By your argument about tensors: shall we delete ALL tensor equations on WP - so it switches people off, and thereby making the articles more understandable?? Obviously we can't do such a thing.

Clearly your logic to removal is: "its too early for tensors in the article, since the rest of the article is entirely vector calculus (except for the relativity section)". That is simply absurd; the reader doesn't read one section after the next. It really will not matter if the equation contains a tensor in the beginning, there just is no problem with it.

The solution to that petty problem is to produce a section on later in the article: "Fluid mechanics analogy", or words to that effect, maybe with the derivation in a show hide/box. Its in the same source quoted. Then people will probably complain that the section will not be any use, followed by (you'll never guess!!) annihilation. F = q(E+v×B) ⇄ ∑_ic_i 13:47, 2 April 2012 (UTC)

Not a bad plan - if you're up for it. If people dislike they can explain themselves here. What do you mean by "annihilation" though? Maschen (talk) 13:48, 2 April 2012 (UTC)

I meant the section (what else?). Are you sure you would not revert if I did? F = q(E+v×B) ⇄ ∑_ic_i 13:51, 2 April 2012 (UTC)

Quit being so sore. No I wouldn't. When you're ready - go for it. Maschen (talk) 13:52, 2 April 2012 (UTC)

Neither the derivation or equation are essential. It might be done later when I get time, else for now the article can do without. F = q(E+v×B) ⇄ ∑_ic_i 16:22, 2 April 2012 (UTC)

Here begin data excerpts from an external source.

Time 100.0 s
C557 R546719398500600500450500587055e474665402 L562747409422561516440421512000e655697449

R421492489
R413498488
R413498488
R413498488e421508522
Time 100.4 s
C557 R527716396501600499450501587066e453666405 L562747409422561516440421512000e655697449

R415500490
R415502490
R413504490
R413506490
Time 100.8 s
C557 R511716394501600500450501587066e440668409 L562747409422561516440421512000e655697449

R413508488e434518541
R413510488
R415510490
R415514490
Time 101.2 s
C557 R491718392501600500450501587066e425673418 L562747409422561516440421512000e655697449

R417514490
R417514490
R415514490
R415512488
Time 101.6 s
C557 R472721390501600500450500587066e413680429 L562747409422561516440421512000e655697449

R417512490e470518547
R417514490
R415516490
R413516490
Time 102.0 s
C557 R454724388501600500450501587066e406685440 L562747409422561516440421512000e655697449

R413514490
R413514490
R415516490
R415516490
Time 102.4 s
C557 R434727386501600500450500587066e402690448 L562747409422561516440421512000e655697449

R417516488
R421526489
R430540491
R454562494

What was I thinking??? The derivation is already at the Maxwell stress tensor - hence not to be included in this article. A brief mention of the equation would be lead nicely to it though. F = q(E+v×B) ⇄ ∑_ic_i 17:17, 2 April 2012 (UTC)

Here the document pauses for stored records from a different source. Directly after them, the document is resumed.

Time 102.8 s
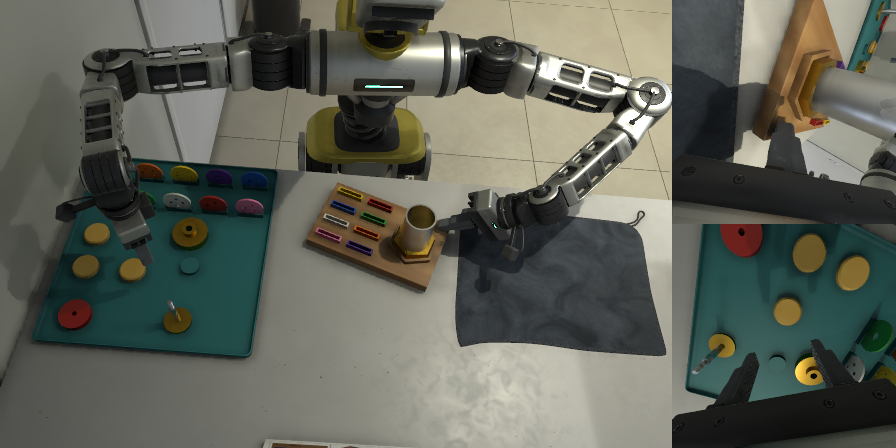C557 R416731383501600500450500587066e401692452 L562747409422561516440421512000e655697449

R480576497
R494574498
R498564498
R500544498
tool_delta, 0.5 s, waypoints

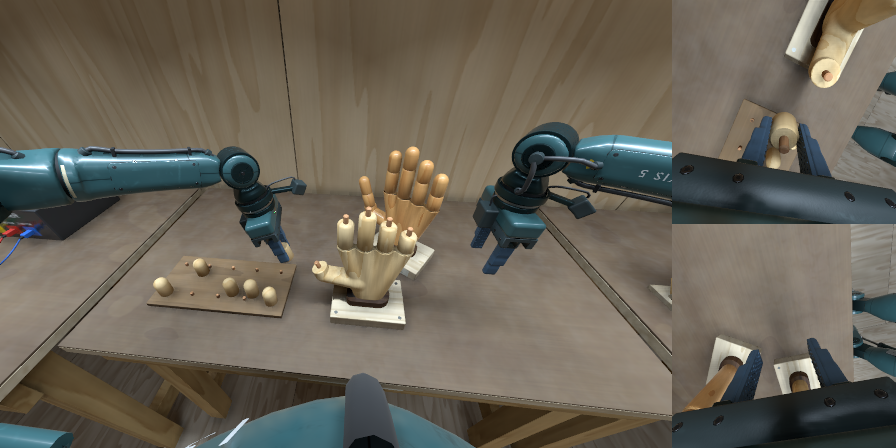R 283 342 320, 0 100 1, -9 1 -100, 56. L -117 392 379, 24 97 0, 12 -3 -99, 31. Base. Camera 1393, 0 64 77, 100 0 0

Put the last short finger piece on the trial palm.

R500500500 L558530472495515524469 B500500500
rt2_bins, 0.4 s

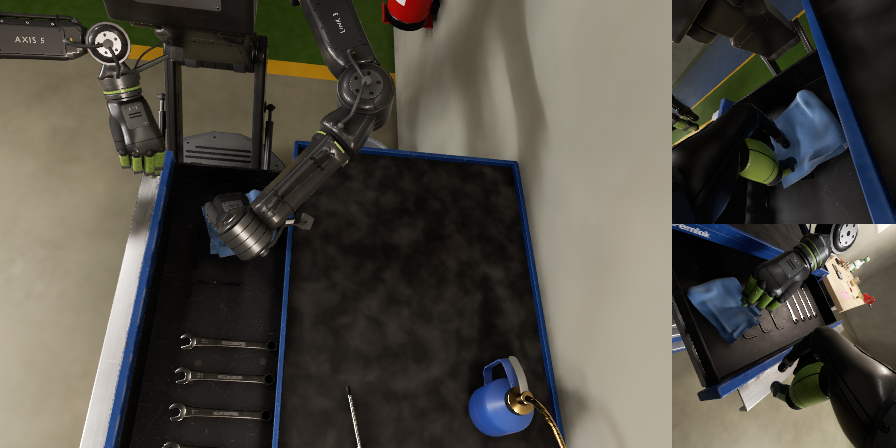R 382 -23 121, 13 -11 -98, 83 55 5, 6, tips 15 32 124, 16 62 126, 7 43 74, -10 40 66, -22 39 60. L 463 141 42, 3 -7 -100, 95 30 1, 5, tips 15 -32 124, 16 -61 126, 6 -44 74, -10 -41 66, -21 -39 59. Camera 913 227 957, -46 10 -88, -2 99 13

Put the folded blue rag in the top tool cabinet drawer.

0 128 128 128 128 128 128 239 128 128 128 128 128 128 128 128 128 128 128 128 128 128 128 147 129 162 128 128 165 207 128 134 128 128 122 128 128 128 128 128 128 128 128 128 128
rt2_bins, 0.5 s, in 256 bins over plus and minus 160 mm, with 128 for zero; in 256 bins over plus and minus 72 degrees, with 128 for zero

Why not add it back to the article then ??? Maschen (talk) 17:18, 2 April 2012 (UTC)

Will do. Pleased to know you finally appreciate it. =) F = q(E+v×B) ⇄ ∑_ic_i 17:19, 2 April 2012 (UTC)

In case you couldn't tell that was a sarcastic reply. Reverted for reasons repeatedly discussed above. Maschen (talk) 17:25, 2 April 2012 (UTC)

As I say above: a stupid waste of time. How am I supposed to mind read what you mean?? I even stated you acted in good faith, said we agree to a result, and for good measures added the link and happy face in this edit summary [2]. You didn't care, just throw it back instead in this edit summary [3]. Forget it. F = q(E+v×B) ⇄ ∑_ic_i 17:31, 2 April 2012 (UTC)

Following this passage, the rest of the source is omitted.